I do enjoy lunches so much. Here are two of my recent favorites.
Birthday Lunch. The first was to celebrate my birthday a few days ago. I had gone to the North End the previous week to replenish my supply of the best dried porcini (1/2 kilo bag and a small bank loan). The grocer I rely on there is Salumeria Italiana, and I also picked up a package that looked intriguing: pasta with truffle, a tagliolini by Morelli. I decided that this would be stupendous with Tartufata, a mixture of cooked porcini, black olives and truffles, also from Italy. It was easy to do: boil the pasta (which cooked very quickly), toss with tartufata and reserved pasta water, add some chopped up marinated tomatoes, a few basil leaves, salt and pepper and a drizzle of olive oil. Pair it with a bottle of 2011 Riecine Chianti Classico, a stunning raw and natural wine from John at Social Wines, and be very happy that you are alive on your birthday to enjoy it all.

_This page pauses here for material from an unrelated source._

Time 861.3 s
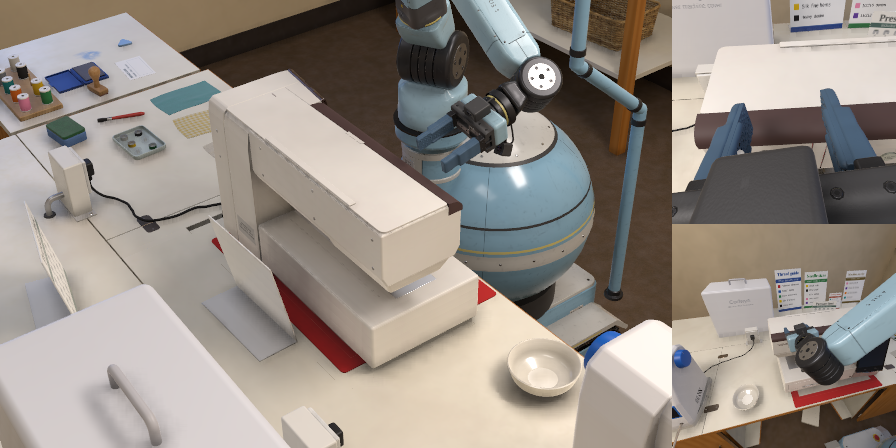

White Eggplant and Tomato in the Style of Santorini. Today was a quiet Sunday. At the farmers market in West Acton I bought a few things, and the most interesting was a white eggplant variety, similar to one I had in Santorini. So I made a late lunch with this, and some of my other favorite items of the week — new red potatoes, and cooked red Tolosa beans from the Basque country of Spain. This eggplant was quite firm, with very few seeds, so it took quite awhile to soften and be fully cooked, using a non-stick skillet and several glugs of olive oil from Puglia and lemon thyme from our garden.
I removed the cooked eggplant to a serving platter, then heated some more olive oil (first flavored with three cloves of garlic) and made a rich, thick tomato sauce with peeled chopped fresh tomatoes (2), canned Italian tomatoes (3) and juice, and 2 tablespoons of double-concentrated tomato paste from Santorini. The sauce was cooled and then layered atop each slice of eggplant, and topped with salt-packed Spanish capers which had been rinsed and drained a few times.
The Tolosa beans had been cooked the day before, so they just needed to be heated up with finely diced red onion and olive oil, and the potatoes were simply boiled until tender, peeled, and seasoned generously with olive oil, salt and pepper. The wine was perfect for it — the rest of the bottle of Riecine Chianti.